• Politics

Bernie Sanders Does Not Concede Democratic Nomination to Hillary Clinton

5 minute read

Vermont Senator Bernie Sanders promised in a video address on Thursday night to continue his political revolution, declining to concede the Democratic nomination to Hillary Clinton despite losing a majority of votes to his rival.

Still, he vowed in his video address to do whatever he could do to help Clinton defeat Donald Trump in a general election, promising to work with her to “transform the Democratic Party.”

“Election days come and go. But political and social revolutions that attempt to transform our society never end. They continue every day, every week and every month in the fight to create a nation of social and economic justice,” Sanders said, speaking in his video address from Burlington, Vermont. “That’s what the political revolution is about and that’s why the political revolution must continue into the future.”

Continuing the clarion call of his campaign, Sanders said the Democratic Party must commit to raising the minimum wage to $15 an hour, pay equity, opposing the Trans-Pacific Partnership, expanding Social Security and breaking up the large Wall Street banks, policy positions that he and Clinton disagreed over during the course of the primary.

Sanders charts a risky path by deciding not to concede. He may anger party leaders as well as the base of the Democratic Party, who will begin to see him as an obstruction to Clinton despite his significant loss, and denying the first woman major-party nominee in the country the full claim to that title.

But his vow to help defeat Donald Trump comes as comfort to some Democrats and Clinton aides, who see his aid as crucial in the fall to holding onto the White House.

“The major political task that we face in the next five months is to make certain that Donald Trump is defeated and defeated badly,” Sanders said. “We cannot have a president who insults Mexicans and Latinos, Muslims, women and African-Americans.”

And in a hint to his willingness to cooperate, he said in the coming days he would join in the effort. “And I personally intend to begin my role in that process in a very short period of time,” Sanders continued.

Clinton won the primary with more than 15 million votes, around 3.5 million more than Sanders, and beat Sanders in pledged delegates with 2,219 compared with Sanders’ 1,832, a margin of nearly 400, according to the most recent count by the Associated Press. She won in a majority of states with high voter turnout and where independents could vote.

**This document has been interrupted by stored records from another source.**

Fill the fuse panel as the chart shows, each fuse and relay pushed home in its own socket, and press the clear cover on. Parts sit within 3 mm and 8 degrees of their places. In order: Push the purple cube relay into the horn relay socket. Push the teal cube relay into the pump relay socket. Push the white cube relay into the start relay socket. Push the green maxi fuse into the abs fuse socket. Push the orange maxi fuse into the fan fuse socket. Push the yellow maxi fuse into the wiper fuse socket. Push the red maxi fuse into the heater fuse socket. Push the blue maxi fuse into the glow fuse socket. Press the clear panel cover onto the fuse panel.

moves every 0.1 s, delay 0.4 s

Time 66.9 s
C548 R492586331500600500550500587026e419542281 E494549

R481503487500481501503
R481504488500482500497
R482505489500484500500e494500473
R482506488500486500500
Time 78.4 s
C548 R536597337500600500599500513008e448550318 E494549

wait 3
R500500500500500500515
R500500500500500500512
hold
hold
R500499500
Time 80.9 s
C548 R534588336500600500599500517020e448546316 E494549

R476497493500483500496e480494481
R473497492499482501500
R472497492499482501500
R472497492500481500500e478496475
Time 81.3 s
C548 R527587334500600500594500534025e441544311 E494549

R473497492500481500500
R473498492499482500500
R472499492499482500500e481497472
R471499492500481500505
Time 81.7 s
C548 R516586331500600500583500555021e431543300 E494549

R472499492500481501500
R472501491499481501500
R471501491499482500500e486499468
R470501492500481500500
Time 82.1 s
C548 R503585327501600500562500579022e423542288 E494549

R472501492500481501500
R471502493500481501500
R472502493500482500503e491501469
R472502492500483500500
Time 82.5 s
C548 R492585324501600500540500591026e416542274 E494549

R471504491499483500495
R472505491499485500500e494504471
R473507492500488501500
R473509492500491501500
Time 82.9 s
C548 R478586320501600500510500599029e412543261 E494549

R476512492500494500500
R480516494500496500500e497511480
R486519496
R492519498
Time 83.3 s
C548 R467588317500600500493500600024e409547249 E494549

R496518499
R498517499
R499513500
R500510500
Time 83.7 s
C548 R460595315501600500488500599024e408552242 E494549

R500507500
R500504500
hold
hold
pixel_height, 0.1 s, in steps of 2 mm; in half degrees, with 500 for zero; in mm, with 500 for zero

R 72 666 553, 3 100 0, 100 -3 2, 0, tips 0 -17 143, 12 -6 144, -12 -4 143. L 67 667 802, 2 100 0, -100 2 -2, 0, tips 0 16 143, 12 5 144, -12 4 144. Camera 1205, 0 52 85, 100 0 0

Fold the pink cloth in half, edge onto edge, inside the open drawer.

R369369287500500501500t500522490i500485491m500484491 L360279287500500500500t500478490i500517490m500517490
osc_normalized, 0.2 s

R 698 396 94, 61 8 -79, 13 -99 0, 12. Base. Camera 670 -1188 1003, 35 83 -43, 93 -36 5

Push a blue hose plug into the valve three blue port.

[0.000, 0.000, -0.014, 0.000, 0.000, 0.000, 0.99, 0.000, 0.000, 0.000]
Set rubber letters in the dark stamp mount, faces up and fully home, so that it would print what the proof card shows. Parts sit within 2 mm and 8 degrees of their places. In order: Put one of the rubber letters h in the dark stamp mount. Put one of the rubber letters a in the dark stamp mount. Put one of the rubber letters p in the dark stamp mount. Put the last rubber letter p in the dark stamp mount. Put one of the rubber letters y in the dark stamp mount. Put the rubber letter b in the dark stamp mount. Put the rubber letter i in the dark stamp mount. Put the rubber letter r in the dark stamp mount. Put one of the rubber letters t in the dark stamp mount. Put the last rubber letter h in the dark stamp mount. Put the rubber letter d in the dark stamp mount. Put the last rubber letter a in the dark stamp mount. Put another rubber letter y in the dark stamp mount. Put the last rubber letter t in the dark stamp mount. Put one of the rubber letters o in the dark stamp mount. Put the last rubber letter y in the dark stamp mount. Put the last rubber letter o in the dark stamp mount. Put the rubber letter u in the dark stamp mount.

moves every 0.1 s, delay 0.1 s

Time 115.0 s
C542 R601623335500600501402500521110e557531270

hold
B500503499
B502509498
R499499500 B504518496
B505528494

Sanders has promised for months to continue waging his campaign until the Democratic convention in Philadelphia in late July where he will challenge Clinton to adopt a series of policy proposals. He has called for the end of the superdelegate system, in which party elites untied to a democratic vote chose their favored candidate, and open primaries.

Sanders’ video address comes two days after Clinton and Sanders met on Tuesday night at a hotel in Washington DC to discuss eventually reconciling and uniting the party against Trump.

“I look forward, in the coming weeks, to continued discussions between the two campaigns to make certain that your voices are heard and that the Democratic Party passes the most progressive platform in its history and that Democrats actually fight for that agenda,” Sanders said in his address.

In 2008, Clinton conceded the primary to then-Sen. Barack Obama three days after the final primaries in Montana and South Dakota. Sanders, however, has less fealty to the Democratic Party and is committed to implementing a progressive platform and opening up elections to his followers.

Talk among his aides in recent days around contesting the convention has all but ended, and it appears unlikely he will aim to convince errant superdelegates to support his candidacy as he had once promised.

Some of his demands are outside of Clinton’s control. Whether primaries are open or closed, for example, is often decided by the state parties and is something the Democratic National Committee and has little input on. And the superdelegate system would have to be undone through widespread consensus in the Party.

Sanders inspired a generation of younger voters with his call for a more equitable society and projected a message of hope. Sanders, always cantankerous and combative, nonetheless inspired voters who saw him as high-minded and ethically untarnished after three-and-a-half decades in politics, first as mayor of Burlington, Vermont then as congressman and then to U.S. Senator.

It is clear that Sanders continues to long to control the tenor and the issues of the race. So far, he has pushed Clinton to adopt positions she may not have otherwise taken, including opposing the Trans-Pacific Partnership, opposing the Keystone Pipeline and formulating a robust Wall Street regulation plan, among others.

He punctuated his address with a call to action to his supporters. “The political revolution means much more than fighting for our ideals at the Democratic National Convention and defeating Donald Trump,” Sanders said. “It means that, at every level, we continue the fight to make our society a nation of economic, social, racial and environmental justice.”